AudioDetectorModel::AudioDetectorModel(std::string modelPath, float modelThreshold) :
    _threshold(modelThreshold) {
    _model = TfLiteModelCreateFromFile(modelPath.c_str());
    _options = TfLiteInterpreterOptionsCreate();
    TfLiteInterpreterOptionsSetNumThreads(_options, 2);

    // Create the interpreter.
    _interpreter = TfLiteInterpreterCreate(_model, _options);
    TfLiteInterpreterAllocateTensors(_interpreter);
}

AudioDetectorModel::~AudioDetectorModel() {
    TfLiteInterpreterDelete(_interpreter);
    TfLiteInterpreterOptionsDelete(_options);
    TfLiteModelDelete(_model);
}

Not too bad, now we have a model loaded. What about the inputs and outputs?

That’s easy as well. You just have to run the visualize.py script and find your input and output references, properly match your datatypes, and make sure your buffers are the right size.

bool AudioDetectorModel::infer(InputTensor input, OutputTensor &output) {
    TfLiteTensor *input_tensor = TfLiteInterpreterGetInputTensor(_interpreter, 0);
    TfLiteTensorCopyFromBuffer(input_tensor, input.data(), input.size() * sizeof(float));

    // Execute inference.
    TfLiteInterpreterInvoke(_interpreter);

    // Extract the output tensor data.
    const TfLiteTensor *output_tensor = TfLiteInterpreterGetOutputTensor(_interpreter, 0);
    TfLiteTensorCopyToBuffer(output_tensor, &output[0], output.size() * sizeof(float));
    return true;
}

std::string AudioDetectorModel::accept_waveform(AudioBuffer dataBuffer) {
    InputTensor inTensor = InputTensor (INPUT_TENSOR_SIZE);
    int size = std::min(dataBuffer.size(), inTensor.size());
    for (int i = 0 ; i < size ; i++)
        inTensor[i] = dataBuffer[i] / INT16_MAX;
    OutputTensor outTensor = OutputTensor (OUTPUT_TENSOR_SIZE);

    infer(inTensor, outTensor);

    std::vector<int> matches;
    for (int i = 0 ; i < OUTPUT_TENSOR_SIZE ; i++)
        if (outTensor[i] >= _threshold)
            matches.push_back(i);

    std::string result;
    for (const auto &i : matches) {
        if (!result.empty())
            result += ", ";
        result += "[" + std::to_string(i) +
                ", " + std::to_string(outTensor[i]) + "]";
    }

    return "[" + result + "]";
}

You say it works now. Are you sure, you may ask? It’s all running on an Android device and there is no good way to test without some convoluted chain of shipping libraries and running test wrappers, you may say. Well all hope is not lost. You can compile your own local copy of tensorflow lite to test out our model.
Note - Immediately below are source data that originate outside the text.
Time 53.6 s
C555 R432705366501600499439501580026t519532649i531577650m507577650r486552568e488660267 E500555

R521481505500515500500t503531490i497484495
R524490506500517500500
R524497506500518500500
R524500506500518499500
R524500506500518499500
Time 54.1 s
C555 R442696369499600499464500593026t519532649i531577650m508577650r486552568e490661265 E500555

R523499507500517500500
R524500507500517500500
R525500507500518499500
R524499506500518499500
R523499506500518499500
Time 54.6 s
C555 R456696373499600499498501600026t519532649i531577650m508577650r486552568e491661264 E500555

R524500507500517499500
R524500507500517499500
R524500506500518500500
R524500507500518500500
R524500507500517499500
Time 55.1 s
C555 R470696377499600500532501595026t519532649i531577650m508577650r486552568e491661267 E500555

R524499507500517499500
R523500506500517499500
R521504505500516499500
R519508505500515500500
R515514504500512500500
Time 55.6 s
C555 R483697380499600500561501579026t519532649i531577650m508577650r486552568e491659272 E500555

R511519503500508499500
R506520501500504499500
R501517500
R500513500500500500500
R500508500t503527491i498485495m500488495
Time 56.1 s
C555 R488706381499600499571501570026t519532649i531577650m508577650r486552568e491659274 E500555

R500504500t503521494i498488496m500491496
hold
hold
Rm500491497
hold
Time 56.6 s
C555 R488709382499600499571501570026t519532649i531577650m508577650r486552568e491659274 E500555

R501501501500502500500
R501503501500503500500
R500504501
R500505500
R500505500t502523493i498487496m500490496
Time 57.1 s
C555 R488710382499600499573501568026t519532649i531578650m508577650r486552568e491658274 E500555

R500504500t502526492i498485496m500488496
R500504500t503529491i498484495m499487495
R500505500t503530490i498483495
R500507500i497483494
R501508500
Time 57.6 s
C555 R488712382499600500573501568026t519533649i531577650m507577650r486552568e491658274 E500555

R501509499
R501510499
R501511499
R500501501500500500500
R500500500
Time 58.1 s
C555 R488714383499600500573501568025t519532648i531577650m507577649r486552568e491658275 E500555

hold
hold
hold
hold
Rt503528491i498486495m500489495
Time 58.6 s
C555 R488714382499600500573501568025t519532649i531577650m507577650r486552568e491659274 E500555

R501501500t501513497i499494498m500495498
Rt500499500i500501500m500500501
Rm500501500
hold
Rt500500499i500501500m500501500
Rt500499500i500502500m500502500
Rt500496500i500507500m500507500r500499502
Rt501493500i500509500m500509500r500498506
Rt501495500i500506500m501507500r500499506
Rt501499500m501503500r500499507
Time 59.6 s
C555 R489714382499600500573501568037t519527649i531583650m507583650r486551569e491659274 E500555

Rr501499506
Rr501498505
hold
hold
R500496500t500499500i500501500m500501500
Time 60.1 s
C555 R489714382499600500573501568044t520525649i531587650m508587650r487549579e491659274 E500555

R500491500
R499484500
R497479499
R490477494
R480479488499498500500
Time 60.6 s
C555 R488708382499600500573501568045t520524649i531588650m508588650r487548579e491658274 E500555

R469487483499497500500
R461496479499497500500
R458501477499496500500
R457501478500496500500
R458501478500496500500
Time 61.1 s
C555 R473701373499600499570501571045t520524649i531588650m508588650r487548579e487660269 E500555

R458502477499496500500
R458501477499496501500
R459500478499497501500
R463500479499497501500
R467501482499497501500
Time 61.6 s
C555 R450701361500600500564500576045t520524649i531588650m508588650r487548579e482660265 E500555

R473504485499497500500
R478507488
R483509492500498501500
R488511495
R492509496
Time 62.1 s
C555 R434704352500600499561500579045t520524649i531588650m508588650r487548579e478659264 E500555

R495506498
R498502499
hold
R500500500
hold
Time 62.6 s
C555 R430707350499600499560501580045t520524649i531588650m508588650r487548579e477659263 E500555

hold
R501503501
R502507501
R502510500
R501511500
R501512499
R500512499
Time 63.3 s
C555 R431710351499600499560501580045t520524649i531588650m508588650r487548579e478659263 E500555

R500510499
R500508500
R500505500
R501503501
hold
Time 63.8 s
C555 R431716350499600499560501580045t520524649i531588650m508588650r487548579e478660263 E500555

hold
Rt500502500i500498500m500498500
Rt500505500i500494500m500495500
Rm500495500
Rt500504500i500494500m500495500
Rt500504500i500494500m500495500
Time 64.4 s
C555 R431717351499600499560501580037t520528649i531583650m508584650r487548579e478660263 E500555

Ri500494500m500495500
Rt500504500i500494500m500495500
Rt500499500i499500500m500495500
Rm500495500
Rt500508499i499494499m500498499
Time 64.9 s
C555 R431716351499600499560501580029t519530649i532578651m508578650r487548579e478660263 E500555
As a bonus challenge, can you spot the bug in the above code? The answer is below.

git clone https://github.com/tensorflow/tensorflow.git tensorflow_src
mkdir tflite_build
cd tflite_build
cmake ../tensorflow_src/tensorflow/lite/c -DCMAKE_BUILD_TYPE=Debug
cmake --build . -j

Now you can test with your libtensorflowlite_c.so using your favorite test wrapper, like gtest.

Still more issues raise their head on the horizon now: Calling back to the app across JNI, dealing with loading the model file, keeping models up to date. A slew of tasks, but in the end it was the right way.

At least it seems that way so far. A few more days of testing; hopefully will not turn to weeks.

Next up, event streaming to the cloud. Timeseries databases. Welcome to the future.

For the curious, the bug is:

inTensor[i] = dataBuffer[i] / INT16_MAX;

should be

inTensor[i] = (float)dataBuffer[i] / INT16_MAX;

Not casting it causes all the values to be zero, since an int divided by a larger int is truncated. When I went to test, the model just said ‘Silence’. Oops, easy obvious fix.